The United States is engaged in a competition for technology and innovation leadership with China, with both nations making significant investments in their domestic innovation systems while seeking to undermine the other’s innovation system. The United States, for instance, has implemented export controls and investment restrictions to slow China’s rate of technological innovation, while launching innovation initiatives covering emerging energy technologies, quantum computing, and wireless communications, among other industries.
As the competition intensifies, many policymakers and analysts are caught up in the blow-by-blow of this industrial policy race. However, by focusing on these high-profile policies, they risk overlooking a fundamental driver of innovation: a system of secure and market-based intellectual property (IP) rights.
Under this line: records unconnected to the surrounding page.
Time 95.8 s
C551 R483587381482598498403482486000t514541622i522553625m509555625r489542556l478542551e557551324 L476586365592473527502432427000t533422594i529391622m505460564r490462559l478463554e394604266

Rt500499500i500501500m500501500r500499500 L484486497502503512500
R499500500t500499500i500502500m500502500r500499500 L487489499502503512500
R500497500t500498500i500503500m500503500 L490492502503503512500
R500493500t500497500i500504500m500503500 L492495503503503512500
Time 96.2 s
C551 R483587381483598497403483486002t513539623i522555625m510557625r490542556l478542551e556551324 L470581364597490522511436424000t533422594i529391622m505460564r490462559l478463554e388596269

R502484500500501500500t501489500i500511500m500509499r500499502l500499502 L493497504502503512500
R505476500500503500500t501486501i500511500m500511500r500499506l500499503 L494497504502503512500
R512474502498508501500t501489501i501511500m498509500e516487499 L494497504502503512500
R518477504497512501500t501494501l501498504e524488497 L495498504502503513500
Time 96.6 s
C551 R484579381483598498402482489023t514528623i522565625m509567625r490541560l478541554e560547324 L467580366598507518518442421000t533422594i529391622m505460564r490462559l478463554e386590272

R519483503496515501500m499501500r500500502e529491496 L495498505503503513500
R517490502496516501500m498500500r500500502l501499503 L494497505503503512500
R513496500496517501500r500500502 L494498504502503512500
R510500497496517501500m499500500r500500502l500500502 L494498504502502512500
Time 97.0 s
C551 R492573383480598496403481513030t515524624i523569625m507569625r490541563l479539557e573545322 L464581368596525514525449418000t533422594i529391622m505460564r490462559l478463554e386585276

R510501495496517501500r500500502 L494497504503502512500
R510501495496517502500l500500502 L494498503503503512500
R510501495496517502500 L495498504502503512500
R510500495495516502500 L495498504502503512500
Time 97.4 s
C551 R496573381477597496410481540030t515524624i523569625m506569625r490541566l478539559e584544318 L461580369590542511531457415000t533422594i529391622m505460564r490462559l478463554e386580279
IP rights are foundational for a strong innovation system. By converting ideas into property, secure IP rights allow firms to safely license their innovations, fostering more collaboration across the economy. A secure IP system also gives market actors the confidence to share their expertise and information with others, expanding the knowledge base of the innovation system. Further, the temporary ownership of an innovation afforded by an effective patent system provides the rents and hence the incentive for entrepreneurs and investors to take on the risks of driving new ideas to the market.
For these reasons, the community of inventors, entrepreneurs, and start-ups repeatedly emphasizes the importance of secure IP rights in providing a path to market entry, growth, and fair participation. This view is validated when taken in the aggregate: academic studies find that secure IP rights positively affect innovation and economic growth in developed economies.
Given the benefits of a robust, market-based IP system, the United States would seem to have the long-term advantage in any innovation competition with China. Yet, a series of court decisions and pieces of legislation over the last two decades has weakened IP rights in the United States, potentially undermining the competitiveness of the U.S. innovation ecosystem. China, in contrast, has spent decades strengthening IP protections to encourage innovation and attract private investment.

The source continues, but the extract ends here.